I Pay £1,240 For My Brooklyn Apartment—Here's What It Looks Like

produced by Christina Dun; edited by Daniel Huerta; appearance by Rayne Schloss.
In Refinery29's Sweet Digs, we take a look inside the sometimes small, sometimes spacious homes of millennial women. Today, 26-year-old Rayne Schloss shows off her one-bedroom in Brooklyn.
When Rayne Schloss decided to move back to Brooklyn from Virginia, she realised signing an apartment from afar was going to be a challenge. "I didn't see the apartment in person when I signed the lease," she says. "I was coming to New York every week to see apartments, but for this one I had to send my best friend, and she Facetimed me."
Even through the phone, Schloss could see that she'd love the apartment. "It was really bright, and I wanted wood floors, and it was in my price point," she says. So she signed it, site unseen, and prepared her big move.
Luckily, the 26-year-old knew a thing about moving on a budget. Growing up, she invested money in secondhand high-end pieces, which she learned she could eventually sell at a higher price. To furnish her new New York home, for example, she sold a secondhand Goyard bag for roughly $1,300 (£1,030). The experience inspired her blog Broke in Brooklyn, where she writes about finding deals and navigating New York on a budget. "I'm searching for Celine and Chanel and Louis Vuitton at really discounted prices," she says, a skill she learned while shopping with her mother.
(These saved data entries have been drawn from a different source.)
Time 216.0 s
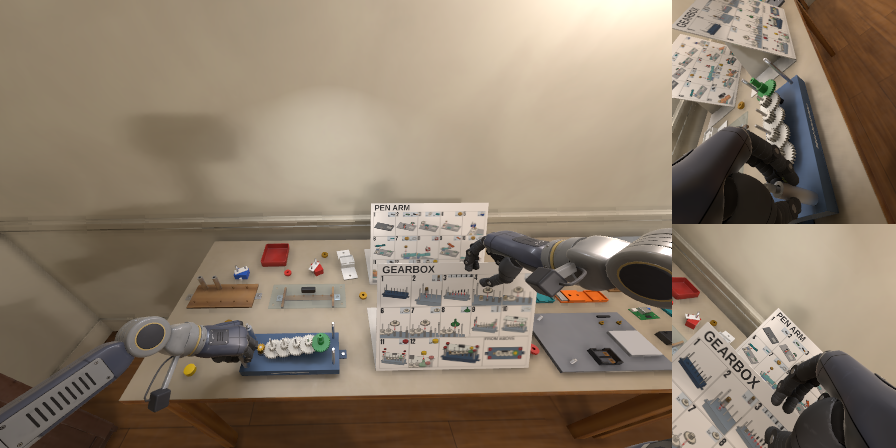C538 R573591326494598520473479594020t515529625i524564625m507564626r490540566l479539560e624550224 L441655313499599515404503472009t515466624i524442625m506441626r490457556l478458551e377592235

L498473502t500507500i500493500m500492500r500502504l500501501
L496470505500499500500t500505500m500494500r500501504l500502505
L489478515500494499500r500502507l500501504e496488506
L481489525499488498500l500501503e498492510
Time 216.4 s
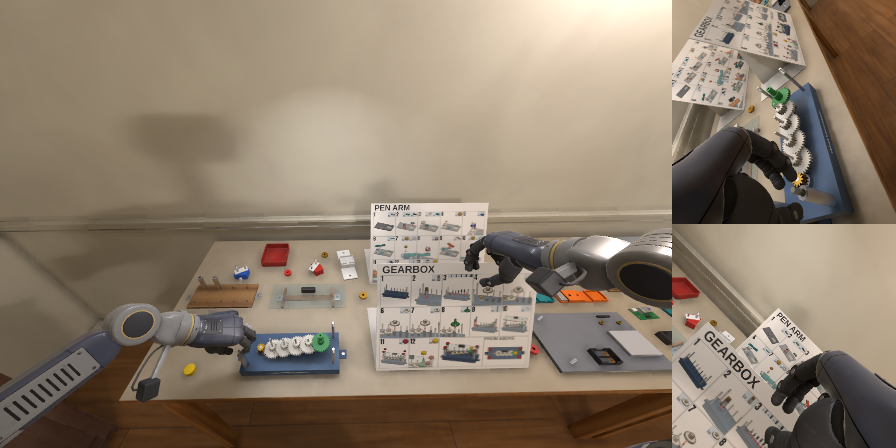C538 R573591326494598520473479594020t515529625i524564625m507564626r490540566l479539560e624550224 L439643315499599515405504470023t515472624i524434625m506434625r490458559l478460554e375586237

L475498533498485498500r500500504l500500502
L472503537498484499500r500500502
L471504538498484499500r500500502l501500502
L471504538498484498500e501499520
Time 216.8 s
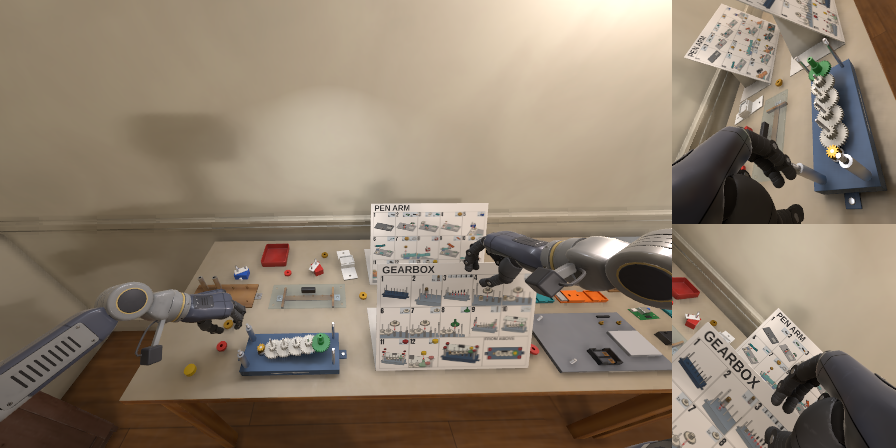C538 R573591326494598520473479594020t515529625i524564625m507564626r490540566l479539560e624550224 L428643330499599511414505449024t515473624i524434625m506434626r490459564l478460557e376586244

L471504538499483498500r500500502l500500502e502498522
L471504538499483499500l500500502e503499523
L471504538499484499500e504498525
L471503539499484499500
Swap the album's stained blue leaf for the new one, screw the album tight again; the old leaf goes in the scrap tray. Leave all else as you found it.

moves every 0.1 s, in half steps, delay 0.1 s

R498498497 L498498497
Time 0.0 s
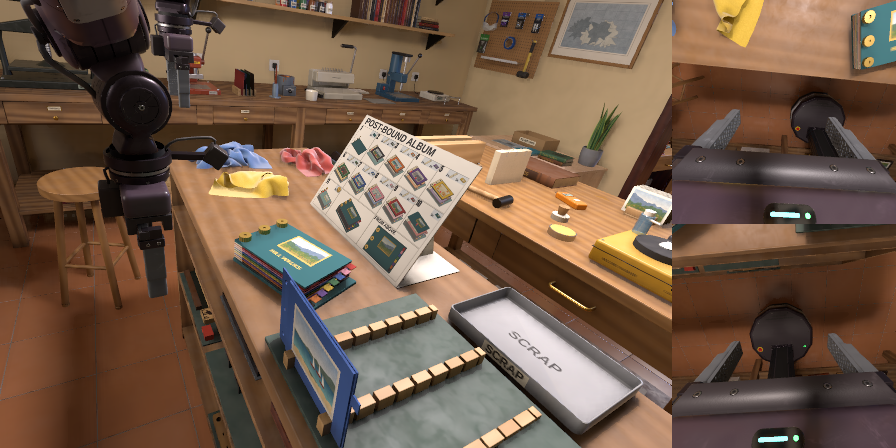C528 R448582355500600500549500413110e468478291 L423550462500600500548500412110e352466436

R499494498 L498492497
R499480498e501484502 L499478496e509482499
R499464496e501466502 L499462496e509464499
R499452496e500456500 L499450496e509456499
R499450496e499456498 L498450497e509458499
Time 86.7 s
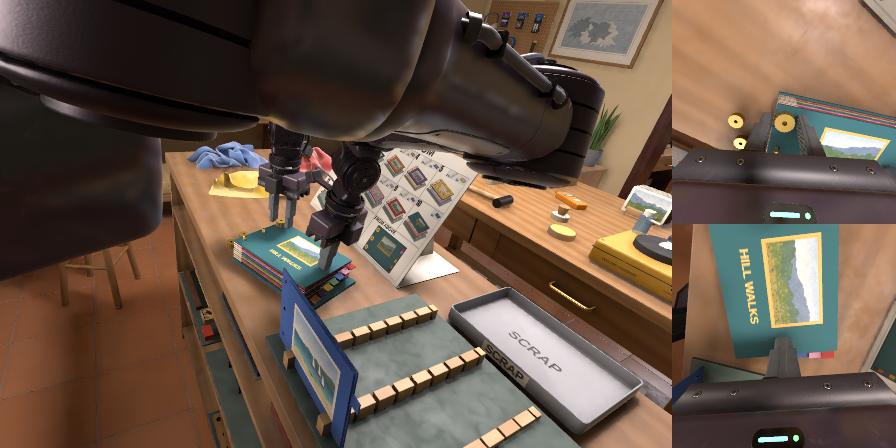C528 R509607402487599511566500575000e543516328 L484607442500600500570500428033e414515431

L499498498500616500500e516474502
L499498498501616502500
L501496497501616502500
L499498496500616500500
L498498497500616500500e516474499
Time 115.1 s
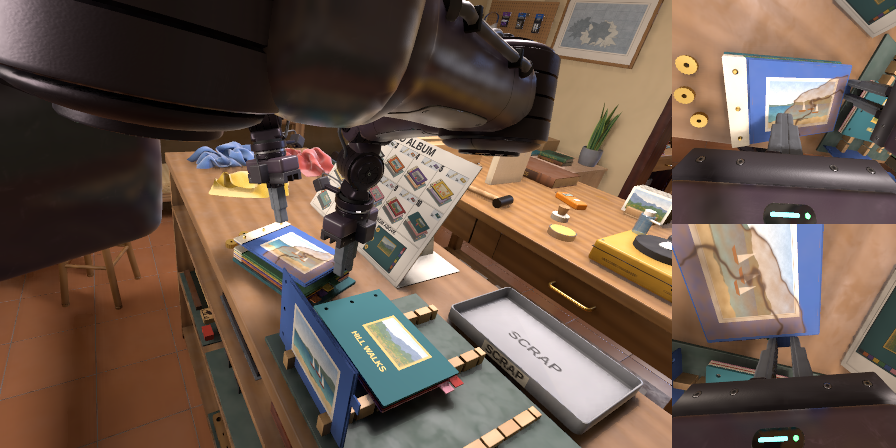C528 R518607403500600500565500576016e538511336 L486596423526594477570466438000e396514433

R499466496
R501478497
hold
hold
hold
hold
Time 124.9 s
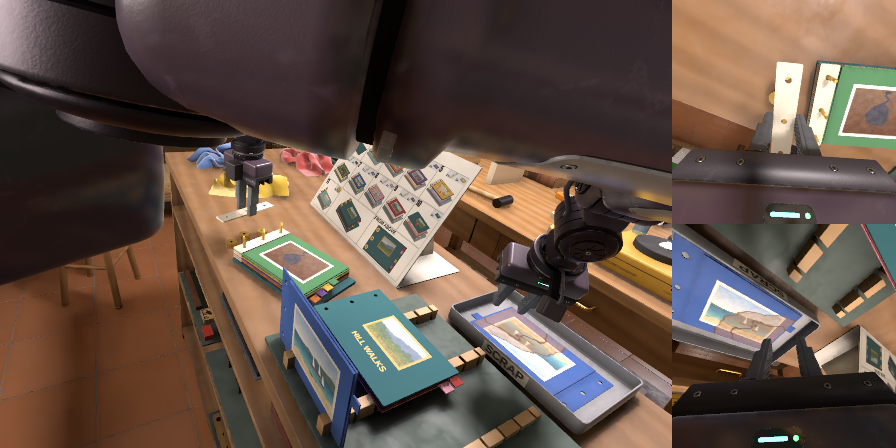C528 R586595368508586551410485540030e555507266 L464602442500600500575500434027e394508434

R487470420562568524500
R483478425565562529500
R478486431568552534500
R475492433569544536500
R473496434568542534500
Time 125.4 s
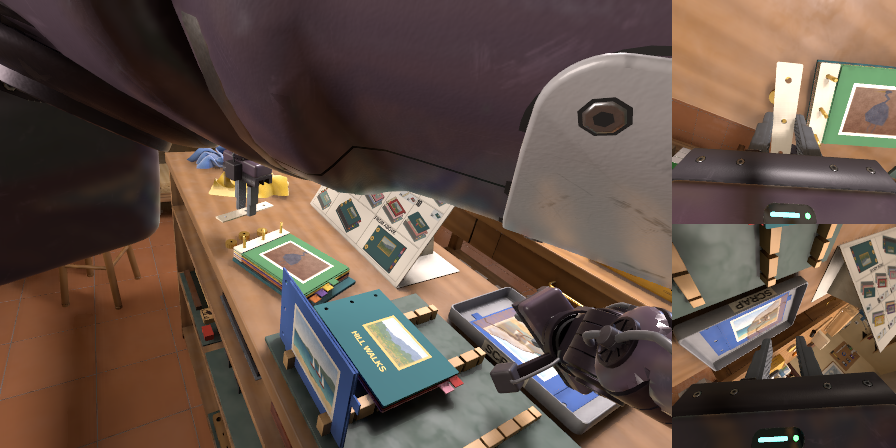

The fashion influence comes through in her home, too (it helps that she works at a high-end online interior shop). In one corner, there's Louis Vuitton and Chanel. In another, Supreme and Celine. And her art pieces also come courtesy of her background in Brooklyn. "I grew up influenced by streetwear, which was influenced by Japanese fashion when I was in high school, and those elements stayed with me," she says. Read on to learn more about her style.
How would you describe your style?
A mix of Midcentury modern with a little bit of contemporary pop art vibes. Being a kid from Brooklyn has stayed with me. So it's that juxtaposition of my style now and having those streetwear elements on my wall that I love.
Where do you shop for home decor/furniture?
I would say Ikea is huge, Target is number one. Target has the best options, and I wish I could stop myself from going there as much as I do. CB2 is really good for brassware and small pieces. And then I would say Wayfair because they have good variety and they have a lot of dupes of well-known designs.
How has your job at an interior furniture site influenced your style?
It’s definitely influenced my eye for sure, especially when I am looking at styles that can translate well into a lower price point. I look for timeless styles that I think work well in every space. That’s one thing I learned: There are a lot of classic styles reproduced over and over and over again.
What are your tricks for shopping for dupes?
Pay attention to the materials and the weight. I think that’s really important. If it’s heavier, generally, it’s better. That means they’re using solid pieces of wood instead of plywood and that will tell you if something is going to hold up well. Buying furniture online is always a risk, so ask as many questions about the piece as you can. Most places let you call someone or email someone, because the return process is such a pain. But pay attention to materials because you don’t want bedbugs. I’m scared of bringing anything to my apartment that costs a lot to fix, and anything that can hold bed bugs. It happened to a friend of mine. She picked up a piece of sidewalk furniture that was really nice, got bed bugs, and it took months to get it resolved.